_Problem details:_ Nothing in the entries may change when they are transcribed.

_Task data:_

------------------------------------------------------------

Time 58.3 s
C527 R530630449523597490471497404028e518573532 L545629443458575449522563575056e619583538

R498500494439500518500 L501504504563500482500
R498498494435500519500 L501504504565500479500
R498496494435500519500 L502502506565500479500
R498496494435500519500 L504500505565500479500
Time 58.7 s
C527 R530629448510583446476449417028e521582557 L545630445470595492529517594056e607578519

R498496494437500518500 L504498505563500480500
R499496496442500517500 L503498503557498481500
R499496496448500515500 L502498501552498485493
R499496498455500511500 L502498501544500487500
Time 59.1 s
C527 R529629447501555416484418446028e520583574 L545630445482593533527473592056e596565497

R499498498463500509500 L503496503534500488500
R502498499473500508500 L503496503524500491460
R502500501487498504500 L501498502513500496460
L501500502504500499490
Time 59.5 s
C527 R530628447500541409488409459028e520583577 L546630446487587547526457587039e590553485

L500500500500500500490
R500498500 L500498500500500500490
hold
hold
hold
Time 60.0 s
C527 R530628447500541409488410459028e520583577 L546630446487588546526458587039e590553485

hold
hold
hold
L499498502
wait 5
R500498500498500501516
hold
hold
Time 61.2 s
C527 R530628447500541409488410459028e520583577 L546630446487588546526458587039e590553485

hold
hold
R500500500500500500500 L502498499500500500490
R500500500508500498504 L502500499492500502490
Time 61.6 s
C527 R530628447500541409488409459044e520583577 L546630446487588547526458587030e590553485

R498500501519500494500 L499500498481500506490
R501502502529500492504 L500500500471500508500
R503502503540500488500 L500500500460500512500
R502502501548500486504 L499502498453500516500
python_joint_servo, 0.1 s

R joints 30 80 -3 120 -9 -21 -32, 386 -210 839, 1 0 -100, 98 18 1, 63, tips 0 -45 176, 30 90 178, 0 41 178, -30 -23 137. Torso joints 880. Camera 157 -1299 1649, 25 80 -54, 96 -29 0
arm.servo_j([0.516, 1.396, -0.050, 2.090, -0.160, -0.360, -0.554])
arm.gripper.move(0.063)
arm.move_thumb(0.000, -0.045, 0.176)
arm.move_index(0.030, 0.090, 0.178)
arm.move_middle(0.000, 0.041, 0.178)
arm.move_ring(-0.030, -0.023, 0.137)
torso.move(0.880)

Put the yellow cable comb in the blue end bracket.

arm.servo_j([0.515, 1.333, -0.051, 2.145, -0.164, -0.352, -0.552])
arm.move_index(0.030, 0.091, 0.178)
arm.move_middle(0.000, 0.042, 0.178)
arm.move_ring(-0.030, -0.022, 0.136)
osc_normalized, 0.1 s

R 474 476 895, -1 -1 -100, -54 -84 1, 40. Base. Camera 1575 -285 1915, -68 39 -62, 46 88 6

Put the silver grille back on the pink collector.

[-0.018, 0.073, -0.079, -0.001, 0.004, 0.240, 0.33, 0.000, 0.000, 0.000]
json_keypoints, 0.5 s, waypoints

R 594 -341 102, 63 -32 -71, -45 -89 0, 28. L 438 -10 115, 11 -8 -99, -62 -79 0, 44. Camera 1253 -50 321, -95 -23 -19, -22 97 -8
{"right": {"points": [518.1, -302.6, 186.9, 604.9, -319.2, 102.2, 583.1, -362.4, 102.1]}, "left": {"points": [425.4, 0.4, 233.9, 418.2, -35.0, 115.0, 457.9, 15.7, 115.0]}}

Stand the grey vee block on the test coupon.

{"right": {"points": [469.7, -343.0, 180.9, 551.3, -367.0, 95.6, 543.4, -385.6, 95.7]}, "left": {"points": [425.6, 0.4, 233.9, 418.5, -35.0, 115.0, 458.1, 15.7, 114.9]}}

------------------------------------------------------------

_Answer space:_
Time 58.3 s
C527 R530630449523597490471497404028e518573532 L545629443458575449522563575056e619583538

R498500494439500518500 L501504504563500482500
R498498494435500519500 L501504504565500479500
R498496494435500519500 L502502506565500479500
R498496494435500519500 L504500505565500479500
Time 58.7 s
C527 R530629448510583446476449417028e521582557 L545630445470595492529517594056e607578519

R498496494437500518500 L504498505563500480500
R499496496442500517500 L503498503557498481500
R499496496448500515500 L502498501552498485493
R499496498455500511500 L502498501544500487500
Time 59.1 s
C527 R529629447501555416484418446028e520583574 L545630445482593533527473592056e596565497

R499498498463500509500 L503496503534500488500
R502498499473500508500 L503496503524500491460
R502500501487498504500 L501498502513500496460
L501500502504500499490
Time 59.5 s
C527 R530628447500541409488409459028e520583577 L546630446487587547526457587039e590553485

L500500500500500500490
R500498500 L500498500500500500490
hold
hold
hold
Time 60.0 s
C527 R530628447500541409488410459028e520583577 L546630446487588546526458587039e590553485

hold
hold
hold
L499498502
wait 5
R500498500498500501516
hold
hold
Time 61.2 s
C527 R530628447500541409488410459028e520583577 L546630446487588546526458587039e590553485

hold
hold
R500500500500500500500 L502498499500500500490
R500500500508500498504 L502500499492500502490
Time 61.6 s
C527 R530628447500541409488409459044e520583577 L546630446487588547526458587030e590553485

R498500501519500494500 L499500498481500506490
R501502502529500492504 L500500500471500508500
R503502503540500488500 L500500500460500512500
R502502501548500486504 L499502498453500516500
python_joint_servo, 0.1 s

R joints 30 80 -3 120 -9 -21 -32, 386 -210 839, 1 0 -100, 98 18 1, 63, tips 0 -45 176, 30 90 178, 0 41 178, -30 -23 137. Torso joints 880. Camera 157 -1299 1649, 25 80 -54, 96 -29 0
arm.servo_j([0.516, 1.396, -0.050, 2.090, -0.160, -0.360, -0.554])
arm.gripper.move(0.063)
arm.move_thumb(0.000, -0.045, 0.176)
arm.move_index(0.030, 0.090, 0.178)
arm.move_middle(0.000, 0.041, 0.178)
arm.move_ring(-0.030, -0.023, 0.137)
torso.move(0.880)

Put the yellow cable comb in the blue end bracket.

arm.servo_j([0.515, 1.333, -0.051, 2.145, -0.164, -0.352, -0.552])
arm.move_index(0.030, 0.091, 0.178)
arm.move_middle(0.000, 0.042, 0.178)
arm.move_ring(-0.030, -0.022, 0.136)
osc_normalized, 0.1 s

R 474 476 895, -1 -1 -100, -54 -84 1, 40. Base. Camera 1575 -285 1915, -68 39 -62, 46 88 6

Put the silver grille back on the pink collector.

[-0.018, 0.073, -0.079, -0.001, 0.004, 0.240, 0.33, 0.000, 0.000, 0.000]
json_keypoints, 0.5 s, waypoints

R 594 -341 102, 63 -32 -71, -45 -89 0, 28. L 438 -10 115, 11 -8 -99, -62 -79 0, 44. Camera 1253 -50 321, -95 -23 -19, -22 97 -8
{"right": {"points": [518.1, -302.6, 186.9, 604.9, -319.2, 102.2, 583.1, -362.4, 102.1]}, "left": {"points": [425.4, 0.4, 233.9, 418.2, -35.0, 115.0, 457.9, 15.7, 115.0]}}

Stand the grey vee block on the test coupon.

{"right": {"points": [469.7, -343.0, 180.9, 551.3, -367.0, 95.6, 543.4, -385.6, 95.7]}, "left": {"points": [425.6, 0.4, 233.9, 418.5, -35.0, 115.0, 458.1, 15.7, 114.9]}}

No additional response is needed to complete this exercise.